Prevalence

Figure 1 shows the prevalence of infection with H. pylori by age in American men aged 40-74. The prevalence generally rose in each decade of life from the fifth through seventh decades.

Myocardial Infarction

Age-specific exposure prevalence by MI history is shown in Table 1. At age 40-74 combined, among 118 men with a history of doctor-diagnosed MI prevalence of H. pylori infection was no greater than in 1,483 men with no such history (age-adjusted OR=1.07, 95% CI 0.60-1.90). Similarly, in 39 men with a history of doctor-diagnosed stroke and in 1,588 men with no such history, prevalence of infection did not differ (age-adjusted OR=0.98, 95% CI 0.51-1.89). Thus, no overall association was evident in men without a history of diabetes.

Figure 1. Age-specific Helicobacter

Figure 1. Age-specific Helicobacter pylori seroprevalence (percent) in American men aged 40-74 years in the Third National Health and Nutrition Examination Survey, 1988-1994 (NHANES IH).

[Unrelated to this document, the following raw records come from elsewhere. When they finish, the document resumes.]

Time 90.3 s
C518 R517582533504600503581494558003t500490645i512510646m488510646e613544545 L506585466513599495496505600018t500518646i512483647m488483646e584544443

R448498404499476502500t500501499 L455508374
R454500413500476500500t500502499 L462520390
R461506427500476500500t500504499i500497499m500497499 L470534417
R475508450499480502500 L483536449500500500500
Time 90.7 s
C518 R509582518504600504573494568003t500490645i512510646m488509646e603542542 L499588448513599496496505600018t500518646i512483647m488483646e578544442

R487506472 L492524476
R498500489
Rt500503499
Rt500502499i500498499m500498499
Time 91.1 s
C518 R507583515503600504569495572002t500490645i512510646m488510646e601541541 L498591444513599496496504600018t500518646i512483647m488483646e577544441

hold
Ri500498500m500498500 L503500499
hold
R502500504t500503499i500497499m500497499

However, in the subgroup of 183 diabetic men, infection was significantly associated with a history of MI (n=33, age-, ethnicity-adjusted OR=5.56, 95% CI 1.28-24.12, p=0.024). Too few prevalent stroke cases (n=13) were reported for analysis in the diabetic subgroup. eriacta

Noninsulin-Dependent Diabetes

In men aged 40-74, 52.7% (n=193) of men with a history of doctor-diagnosed and 38.6% (n=1,628) of men with no such history had evidence of H. pylori infection. In logistic regression models, the positive relationship between H. pylori infection (yes, no) and diabetic status (dependent variable) after adjusting for age or age and race/ethnicity did not attain statistical significance (age-adjusted OR 1.47, 95% CI 0.92-2.36, p=0.10).

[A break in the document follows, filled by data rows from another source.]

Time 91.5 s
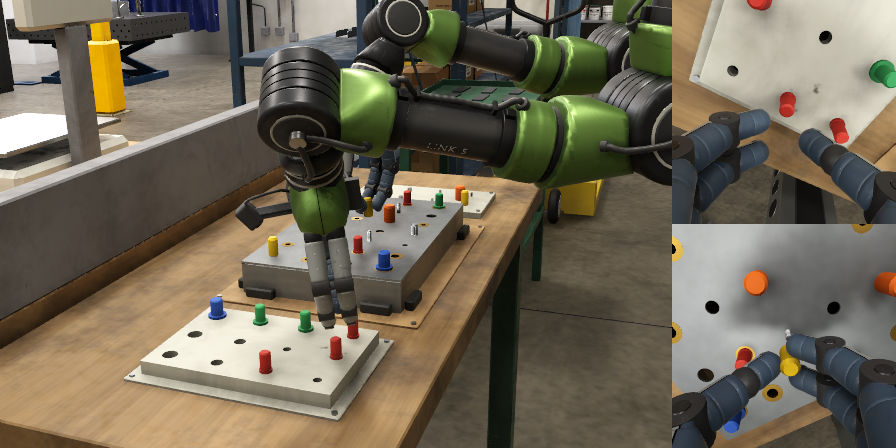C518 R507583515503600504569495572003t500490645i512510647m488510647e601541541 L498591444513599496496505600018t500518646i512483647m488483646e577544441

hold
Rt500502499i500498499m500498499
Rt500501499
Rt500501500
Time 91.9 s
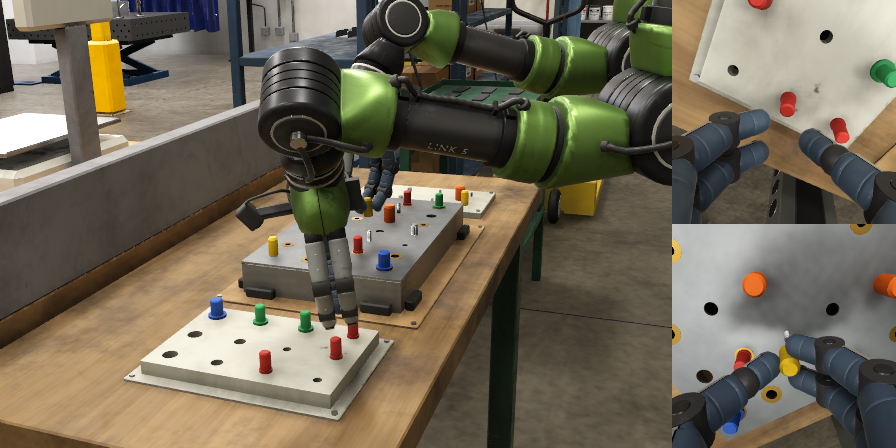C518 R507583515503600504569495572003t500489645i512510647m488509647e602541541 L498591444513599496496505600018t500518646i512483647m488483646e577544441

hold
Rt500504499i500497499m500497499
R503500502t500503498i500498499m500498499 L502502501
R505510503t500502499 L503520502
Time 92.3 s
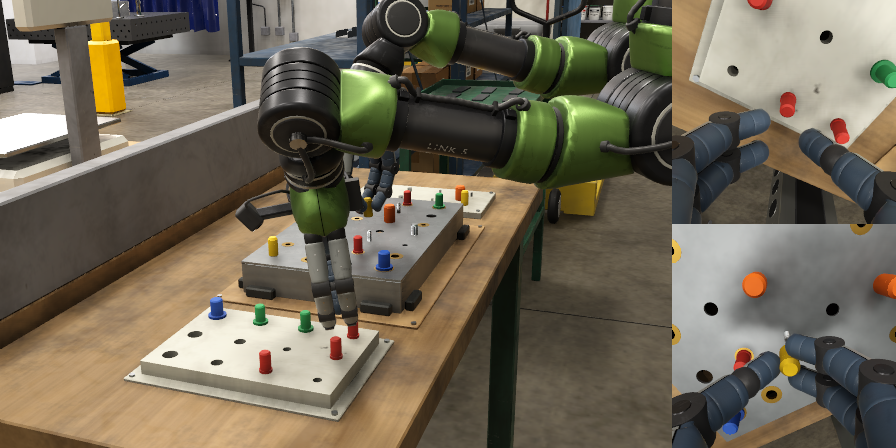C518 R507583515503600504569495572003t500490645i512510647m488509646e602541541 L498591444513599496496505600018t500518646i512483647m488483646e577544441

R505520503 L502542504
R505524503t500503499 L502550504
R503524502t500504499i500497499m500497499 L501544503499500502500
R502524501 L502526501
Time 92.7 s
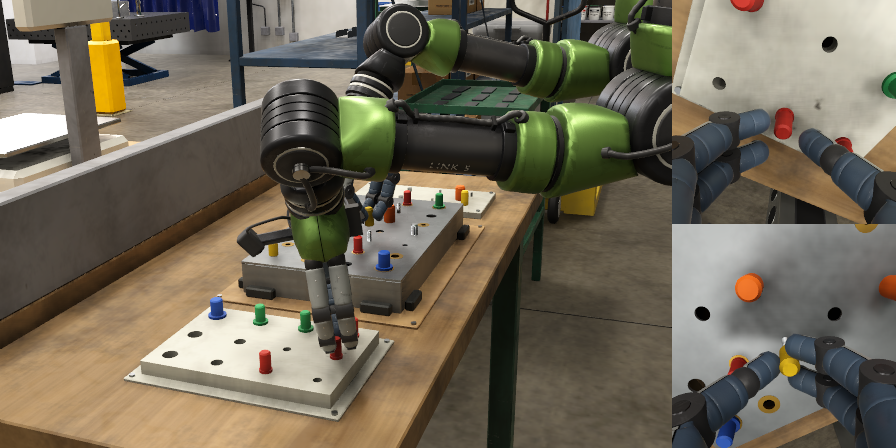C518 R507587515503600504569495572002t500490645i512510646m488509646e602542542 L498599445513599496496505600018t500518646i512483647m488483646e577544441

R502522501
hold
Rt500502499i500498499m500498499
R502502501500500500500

Table 1. Prevalence (Percent) of H. pylori Seropositive by History of Myocardial Infarction and Age in Diabetic Men: Third National Health and Nutrition Examination Survey, 1988-1994 (NHANES III)

Ml History
Age (Years) Negative Positive
40-59 40.1 68.8
60-69 45.0 96.0
70-74 45.9 83.5
N 154 33

In all men aged 40-74, infection status was not significantly associated with glycated hemoglobin (HbAic) concentration (%) (age-, ethnicity-adjusted beta -0.11, se 0.08, p=0.21). Nor was there a significant association between infection and HbAic in men with a history of diabetes (age-, ethnicity-adjusted beta -0.19, se 0.49, p=0.69), or in those without such a history (age-, ethnicity-adjusted beta -0.05, se 0.05, P=0.33).

Inflammation

In American men aged 40-74 after adjusting for age and ethnicity, infection with H. pylori was not significantly associated with serum C-reactive protein concentration (p=0.31), white blood cell count (p=0.14), or plasma fibrinogen concentration (p=0.74), markers of inflammation. However, a positive association of infection with serum ferritin concentration was seen (beta 28.20, 11.87, p=0.03). In those with and without infection, age-, ethnicity-adjusted means were CRP 0.42 versus 0.37 mg/dL, white blood cell count 7.49 versus 7.17 x 103 cell/mm3, plasma fibrinogen 294 versus 299 mg/dL, respectively. Serum ferritin was significantly higher in those with infection (mean 200 versus 178 ng/dL).

Table 2. Linear Regression Coefficients for H. pylori in Models with Fasting Serum Concentrations of Risk Factors of the Insulin Resistance Syndrome

Variable

Beta

SE beta

P

Insulin

1.25

3.18

0.70

Glucose*

1.41

1.57

0.38

Triglyceride

-0.84

9.65

0.93

Insulin Resistance Syndrome

Regression coefficients were computed for H. pylori infection status with dependent variables associated with the insulin resistance syndrome adjusting for age and ethnicity. In men with no history of diabetes, H. pylori infection was not significantly associated with HDL cholesterol, systolic blood pressure, waist-to-hip ratio, or body mass index, risk variables associated with the insulin resistance syndrome. canadian pharmacy cialis

In the subset of 764 fasting men aged 40-74 with no history of diabetes, weighted regression coefficients adjusted for age, ethnicity, and body mass index were computed for H. pylori infection status with fasting serum insulin and plasma glucose, blood measurements of insulin resistance, and glucose tolerance (Table 2). Infection status was not associated with fasting serum insulin (p=0.70), the best measure in this survey of insulin resistance, plasma glucose (p=0.38), nor with fasting serum triglycerides (p=0.93).